Product search
Product search is how the assistant finds real things to show a shopper. It reads your live catalogue, never its own memory, and turns matches into rich cards a customer can act on without leaving the chat.
What the assistant searches with
The assistant calls a single grounded tool, search_products, before it recommends anything. That tool accepts five filters, and it composes them so a shopper can be as broad or as specific as they like:
query: free text describing what the customer wants, such as a product name or a need.category: a category slug or name, to scope results to one part of the store.min_price: a lower price bound.max_price: an upper price bound, often the customer's stated budget.on_sale: when true, return only products that are genuinely discounted right now.
A typical request the model makes behind the scenes looks like this:
search_products({
"query": "running shoes",
"category": "footwear",
"max_price": 120,
"on_sale": true
})
Every filter is optional, so "what do you have for under $50?" becomes a simple max_price search, and "show me what is on sale in kitchenware" combines category with on_sale.

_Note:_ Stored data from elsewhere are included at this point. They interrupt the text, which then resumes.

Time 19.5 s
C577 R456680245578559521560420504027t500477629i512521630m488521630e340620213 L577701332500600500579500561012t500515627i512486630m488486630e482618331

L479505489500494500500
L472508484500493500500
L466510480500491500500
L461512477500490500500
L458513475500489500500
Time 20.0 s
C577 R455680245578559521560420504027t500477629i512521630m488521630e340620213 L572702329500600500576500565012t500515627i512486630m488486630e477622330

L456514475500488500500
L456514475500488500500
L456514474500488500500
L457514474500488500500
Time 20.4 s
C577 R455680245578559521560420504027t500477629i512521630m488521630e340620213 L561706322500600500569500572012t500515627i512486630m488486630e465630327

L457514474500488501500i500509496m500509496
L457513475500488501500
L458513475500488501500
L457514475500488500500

The on-sale filter is honest
When a customer asks about deals, discounts or clearance, the assistant sets on_sale to true and shows only what it returns. The filter keeps just the products that carry a real reduced price, and each card shows that product's actual sale price next to its original.

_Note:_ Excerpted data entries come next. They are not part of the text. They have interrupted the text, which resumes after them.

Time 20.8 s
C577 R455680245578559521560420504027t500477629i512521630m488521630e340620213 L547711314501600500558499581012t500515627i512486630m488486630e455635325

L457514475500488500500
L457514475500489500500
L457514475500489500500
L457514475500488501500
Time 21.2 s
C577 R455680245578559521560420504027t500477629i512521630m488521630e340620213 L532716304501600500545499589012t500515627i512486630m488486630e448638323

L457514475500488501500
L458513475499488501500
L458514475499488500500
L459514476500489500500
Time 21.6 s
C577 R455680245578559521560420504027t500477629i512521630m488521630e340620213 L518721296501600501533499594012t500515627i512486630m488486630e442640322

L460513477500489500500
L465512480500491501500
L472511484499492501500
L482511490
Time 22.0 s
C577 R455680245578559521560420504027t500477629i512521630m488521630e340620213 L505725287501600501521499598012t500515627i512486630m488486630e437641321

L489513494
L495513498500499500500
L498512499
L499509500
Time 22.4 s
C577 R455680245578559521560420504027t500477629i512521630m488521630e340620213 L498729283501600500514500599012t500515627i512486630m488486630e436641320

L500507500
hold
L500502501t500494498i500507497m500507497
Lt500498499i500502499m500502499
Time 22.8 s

An optional semantic layer for intent
Out of the box, search runs on WooCommerce keyword matching, so it works on a fresh install with no extra setup. There is also a pluggable semantic layer that understands intent and phrasing a literal keyword search would miss, such as "shoes for flat feet".
When a semantic retriever is registered, the assistant consults it first for free-text queries. The retriever returns ranked product IDs, and those IDs are then resolved against the live catalogue, so price, sale and stock are always read fresh and never come from a cached index. If no retriever is present, or it returns nothing, search quietly falls back to the keyword path. The shopper never sees an error either way.
How results become cards
Results do not arrive as a wall of text. Each product is rendered as a rich card built from live store data, so the customer can read and act in one place. Every card carries:
- the product photo
- the price, with the sale price shown when the item is discounted
- a stock indicator that flags out-of-stock items
- the star rating and review count when the product has reviews
- a View link to the product page
- an Add to cart button
Because the cards already display the photo, price, stock and links, the assistant does not repeat those details in its written reply. It gives a short, grounded recommendation and lets the cards carry the facts.

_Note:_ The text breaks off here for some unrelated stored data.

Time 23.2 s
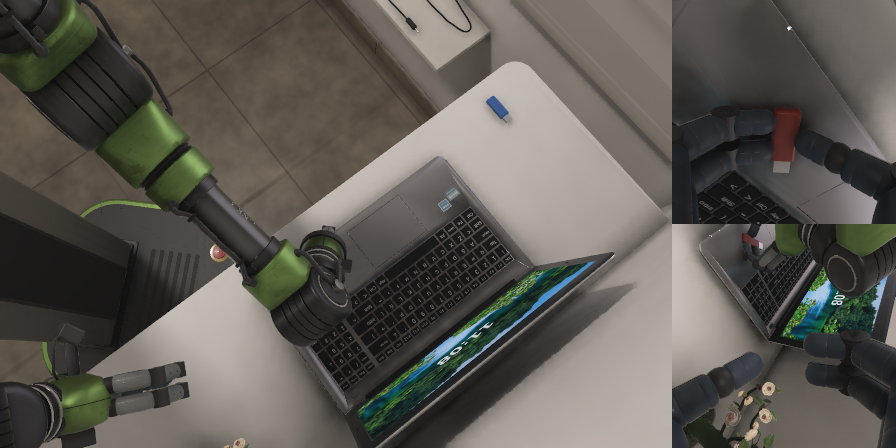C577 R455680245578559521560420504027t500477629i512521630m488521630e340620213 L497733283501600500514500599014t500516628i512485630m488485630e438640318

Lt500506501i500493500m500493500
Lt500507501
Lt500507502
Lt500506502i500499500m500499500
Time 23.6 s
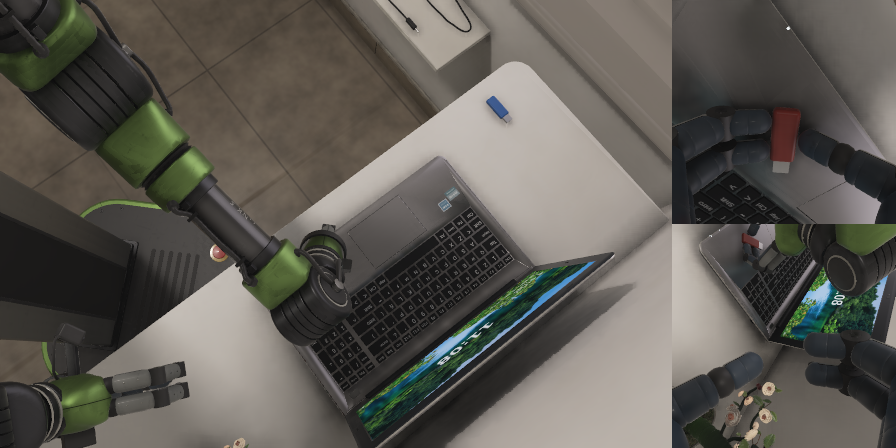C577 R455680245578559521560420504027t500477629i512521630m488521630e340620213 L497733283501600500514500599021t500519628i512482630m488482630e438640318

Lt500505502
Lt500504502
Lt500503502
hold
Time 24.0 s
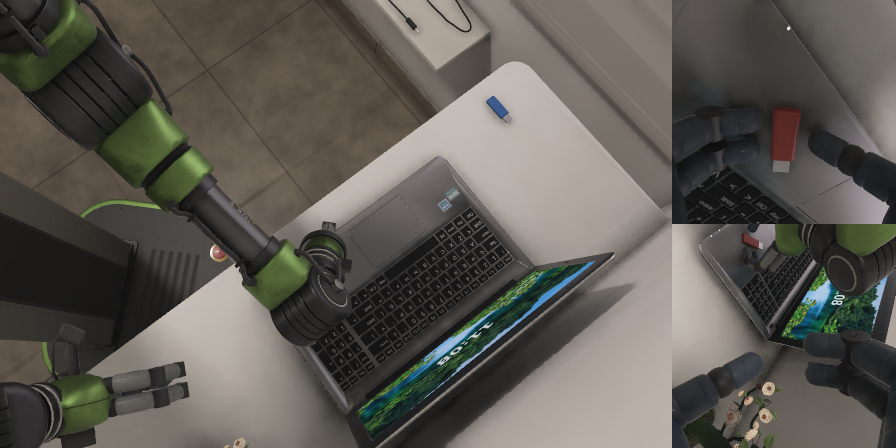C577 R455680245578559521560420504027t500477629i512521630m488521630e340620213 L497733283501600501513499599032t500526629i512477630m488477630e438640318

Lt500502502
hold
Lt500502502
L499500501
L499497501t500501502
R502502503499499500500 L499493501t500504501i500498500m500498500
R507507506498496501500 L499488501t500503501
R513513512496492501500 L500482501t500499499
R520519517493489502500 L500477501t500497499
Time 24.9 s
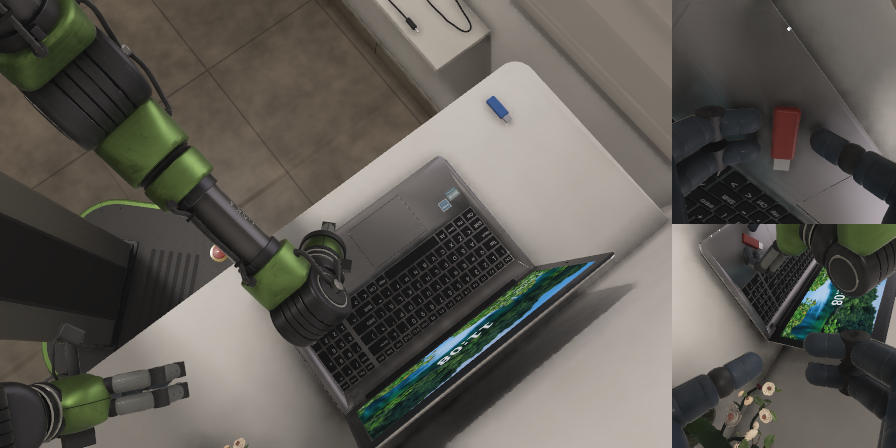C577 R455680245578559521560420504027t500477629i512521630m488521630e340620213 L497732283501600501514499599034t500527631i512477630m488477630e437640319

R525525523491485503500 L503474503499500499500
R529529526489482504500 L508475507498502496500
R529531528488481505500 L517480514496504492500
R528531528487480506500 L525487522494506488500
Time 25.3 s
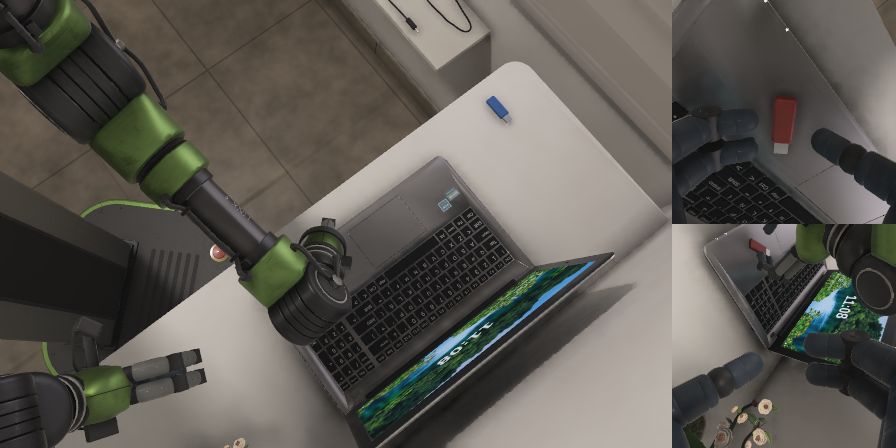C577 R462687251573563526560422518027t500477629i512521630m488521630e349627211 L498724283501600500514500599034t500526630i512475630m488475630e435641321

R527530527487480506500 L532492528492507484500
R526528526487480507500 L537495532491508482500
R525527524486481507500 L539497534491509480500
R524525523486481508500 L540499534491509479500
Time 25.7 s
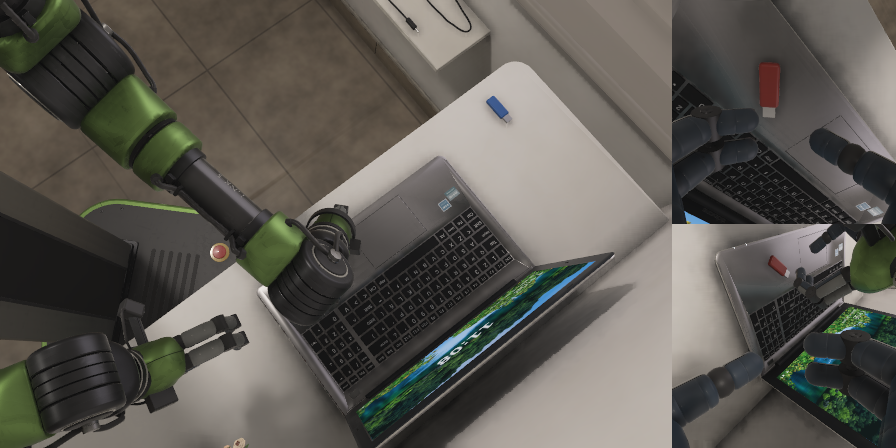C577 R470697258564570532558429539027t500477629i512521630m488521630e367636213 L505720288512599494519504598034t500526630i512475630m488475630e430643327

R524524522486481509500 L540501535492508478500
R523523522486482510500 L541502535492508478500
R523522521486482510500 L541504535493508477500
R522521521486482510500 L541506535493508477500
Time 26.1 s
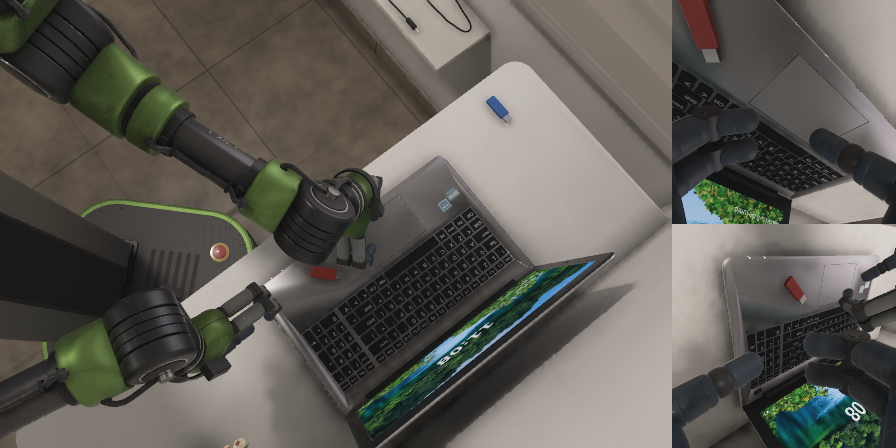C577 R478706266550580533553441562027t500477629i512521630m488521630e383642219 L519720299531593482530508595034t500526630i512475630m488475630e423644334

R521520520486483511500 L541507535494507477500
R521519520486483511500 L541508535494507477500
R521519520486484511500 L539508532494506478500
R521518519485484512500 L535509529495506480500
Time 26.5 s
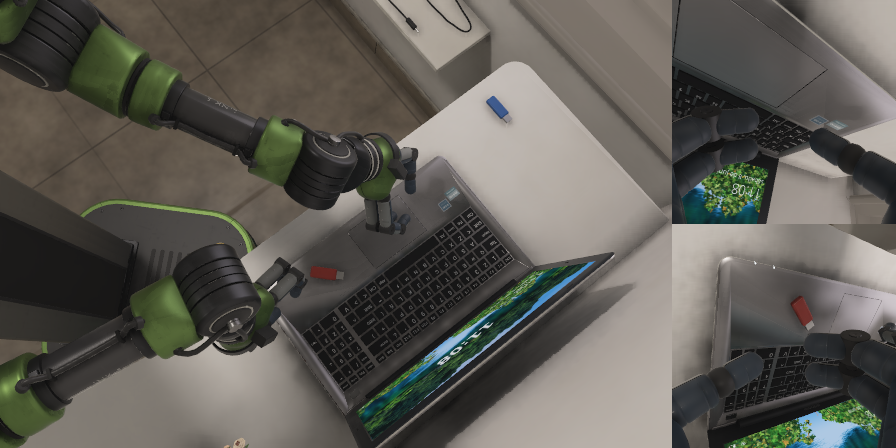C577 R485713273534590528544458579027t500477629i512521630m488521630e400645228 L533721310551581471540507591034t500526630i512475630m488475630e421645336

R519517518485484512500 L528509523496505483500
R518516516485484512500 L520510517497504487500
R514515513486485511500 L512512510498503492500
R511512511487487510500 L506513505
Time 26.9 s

Variable products get a selector
For a variable product, such as a shirt with several sizes or colours, the card renders a labelled variation selector. The customer picks the specific option, and the chosen variation is what gets added to the cart. Sold-out variations stay visible but disabled, so the full option set is honest about what can actually be bought.
Why this stays trustworthy
- The assistant always searches before it recommends, so it never describes a product it has not looked up.
- Prices, sale flags and stock are read from the live product at the moment of the search, not from any cache or the model's training.
- The on-sale filter only ever surfaces real discounts.
The result is a shopping conversation grounded in your actual catalogue, where what the customer reads is what your store truly has.